Divieti di spostamento causa Covid-19 e falsità in autocertificazione

Falsità ideologica

Cosa può succedere quando si rende una autodichiarazione ai sensi degli artt. 46 e 47 DPR 445/2000 , consegnandola ai Carabinieri nell’ambito degli attuali controlli per i disvieti degli spostamenti causa COVID-19?

Se viene riferita una circostanza poi rivelatasi non vera a seguito di accertamenti svolti dalla polizia giudiziaria, questa condotta può integrare la fattispecie di falsità ideologica commessa da privato in atto pubblico (art. 483 cp)?

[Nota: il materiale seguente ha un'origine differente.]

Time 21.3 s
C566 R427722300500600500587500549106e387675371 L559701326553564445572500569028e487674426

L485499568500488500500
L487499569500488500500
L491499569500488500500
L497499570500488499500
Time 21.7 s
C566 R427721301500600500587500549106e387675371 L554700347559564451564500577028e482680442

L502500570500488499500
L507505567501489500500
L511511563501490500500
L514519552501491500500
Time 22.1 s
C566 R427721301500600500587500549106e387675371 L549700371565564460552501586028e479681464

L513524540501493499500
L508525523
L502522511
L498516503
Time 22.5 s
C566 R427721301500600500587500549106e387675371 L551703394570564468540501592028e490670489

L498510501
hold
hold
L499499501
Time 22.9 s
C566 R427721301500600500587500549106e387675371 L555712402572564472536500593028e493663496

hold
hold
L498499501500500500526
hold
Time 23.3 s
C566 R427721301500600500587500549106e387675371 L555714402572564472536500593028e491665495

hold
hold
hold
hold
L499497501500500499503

In una recentissima sentenza del Tribunale di Milano, il Giudice dopo aver richiamato l’orientamento giurisprudenziale secondo cui «sono estranei all’ambito di applicazione dell’art. 483 c.p. le dichiarazioni che non riguardino “fatti” di cui può essere attestata la verità hic et nunc ma che si rivelino mere manifestazioni di volontà, intenzioni o propositi», osserva come tale conclusione appaia confermata nel caso esaminato:

– dal dato testuale, «giacché la nozione di “fatto” non può che essere riferita a qualcosa che già è accaduto ed è perciò, già in quel preciso istante, suscettibile di un accertamento, a differenza della intenzione, la cui corrispondenza con la realtà è verificabile solo ex post»;

– sotto il profilo teleologico, «giacché la norma è finalizzata ad incriminare la dichiarazione falsa del privato al p.u. in relazione alla sua attitudine probatoria, attitudine che evidentemente non può essere riferita ad un evento non ancora accaduto»;

– in un’ottica sistematica, «dalla stessa normativa in tema di autocertificazioni, all’interno della quale i “fatti” sono indicati, quale oggetto di possibile dichiarazione probante del privato, insieme agli stati e alle qualità personali, vale a dire a caratteristiche del soggetto già presenti al momento della dichiarazione».

Nel testo del provvedimento si legge che «mentre l’affermazione nel modulo di autocertificazione da parte del privato di una situazione passata (si pensi alla dichiarazione di essersi recato in ospedale ovvero al supermercato) potrà integrare gli estremi del delitto de quo, la semplice attestazione della propria intenzione di recarsi in un determinato luogo o di svolgere una certa attività non può essere ricompresa nell’ambito applicativo della norma incriminatrice, non rientrando nel novero dei “fatti dei quali l’atto è destinato a provare la verità”».